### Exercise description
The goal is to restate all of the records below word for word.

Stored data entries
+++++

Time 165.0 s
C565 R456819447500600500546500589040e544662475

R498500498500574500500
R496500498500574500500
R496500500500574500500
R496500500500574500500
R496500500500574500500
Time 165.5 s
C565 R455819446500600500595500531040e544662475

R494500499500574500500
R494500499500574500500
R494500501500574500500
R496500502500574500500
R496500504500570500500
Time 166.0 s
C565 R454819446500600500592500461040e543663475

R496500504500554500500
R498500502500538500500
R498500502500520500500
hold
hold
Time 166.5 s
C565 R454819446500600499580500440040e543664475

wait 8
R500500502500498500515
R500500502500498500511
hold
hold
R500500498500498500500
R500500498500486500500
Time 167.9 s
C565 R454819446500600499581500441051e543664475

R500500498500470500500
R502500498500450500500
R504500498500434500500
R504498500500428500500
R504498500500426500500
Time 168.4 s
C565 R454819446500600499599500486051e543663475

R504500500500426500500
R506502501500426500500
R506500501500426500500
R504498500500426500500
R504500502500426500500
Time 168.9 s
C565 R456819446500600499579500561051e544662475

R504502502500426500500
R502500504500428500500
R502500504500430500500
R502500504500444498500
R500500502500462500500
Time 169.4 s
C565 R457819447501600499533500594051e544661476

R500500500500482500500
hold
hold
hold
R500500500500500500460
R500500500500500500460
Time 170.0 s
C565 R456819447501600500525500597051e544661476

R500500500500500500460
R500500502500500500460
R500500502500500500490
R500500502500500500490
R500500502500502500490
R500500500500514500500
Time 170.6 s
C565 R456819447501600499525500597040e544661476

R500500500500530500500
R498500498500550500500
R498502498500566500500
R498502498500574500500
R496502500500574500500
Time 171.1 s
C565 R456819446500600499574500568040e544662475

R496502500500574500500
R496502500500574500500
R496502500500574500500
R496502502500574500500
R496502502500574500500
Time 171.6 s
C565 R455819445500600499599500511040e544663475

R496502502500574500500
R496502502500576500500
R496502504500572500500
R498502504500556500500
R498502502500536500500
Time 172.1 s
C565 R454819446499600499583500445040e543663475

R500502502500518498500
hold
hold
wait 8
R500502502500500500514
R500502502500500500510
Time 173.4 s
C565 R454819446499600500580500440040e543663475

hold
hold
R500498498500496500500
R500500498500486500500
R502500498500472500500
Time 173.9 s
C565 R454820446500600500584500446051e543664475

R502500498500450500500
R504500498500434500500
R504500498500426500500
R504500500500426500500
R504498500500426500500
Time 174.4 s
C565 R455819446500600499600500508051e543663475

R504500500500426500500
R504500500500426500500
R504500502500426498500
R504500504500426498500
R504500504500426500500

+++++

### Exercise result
Time 165.0 s
C565 R456819447500600500546500589040e544662475

R498500498500574500500
R496500498500574500500
R496500500500574500500
R496500500500574500500
R496500500500574500500
Time 165.5 s
C565 R455819446500600500595500531040e544662475

R494500499500574500500
R494500499500574500500
R494500501500574500500
R496500502500574500500
R496500504500570500500
Time 166.0 s
C565 R454819446500600500592500461040e543663475

R496500504500554500500
R498500502500538500500
R498500502500520500500
hold
hold
Time 166.5 s
C565 R454819446500600499580500440040e543664475

wait 8
R500500502500498500515
R500500502500498500511
hold
hold
R500500498500498500500
R500500498500486500500
Time 167.9 s
C565 R454819446500600499581500441051e543664475

R500500498500470500500
R502500498500450500500
R504500498500434500500
R504498500500428500500
R504498500500426500500
Time 168.4 s
C565 R454819446500600499599500486051e543663475

R504500500500426500500
R506502501500426500500
R506500501500426500500
R504498500500426500500
R504500502500426500500
Time 168.9 s
C565 R456819446500600499579500561051e544662475

R504502502500426500500
R502500504500428500500
R502500504500430500500
R502500504500444498500
R500500502500462500500
Time 169.4 s
C565 R457819447501600499533500594051e544661476

R500500500500482500500
hold
hold
hold
R500500500500500500460
R500500500500500500460
Time 170.0 s
C565 R456819447501600500525500597051e544661476

R500500500500500500460
R500500502500500500460
R500500502500500500490
R500500502500500500490
R500500502500502500490
R500500500500514500500
Time 170.6 s
C565 R456819447501600499525500597040e544661476

R500500500500530500500
R498500498500550500500
R498502498500566500500
R498502498500574500500
R496502500500574500500
Time 171.1 s
C565 R456819446500600499574500568040e544662475

R496502500500574500500
R496502500500574500500
R496502500500574500500
R496502502500574500500
R496502502500574500500
Time 171.6 s
C565 R455819445500600499599500511040e544663475

R496502502500574500500
R496502502500576500500
R496502504500572500500
R498502504500556500500
R498502502500536500500
Time 172.1 s
C565 R454819446499600499583500445040e543663475

R500502502500518498500
hold
hold
wait 8
R500502502500500500514
R500502502500500500510
Time 173.4 s
C565 R454819446499600500580500440040e543663475

hold
hold
R500498498500496500500
R500500498500486500500
R502500498500472500500
Time 173.9 s
C565 R454820446500600500584500446051e543664475

R502500498500450500500
R504500498500434500500
R504500498500426500500
R504500500500426500500
R504498500500426500500
Time 174.4 s
C565 R455819446500600499600500508051e543663475

R504500500500426500500
R504500500500426500500
R504500502500426498500
R504500504500426498500
R504500504500426500500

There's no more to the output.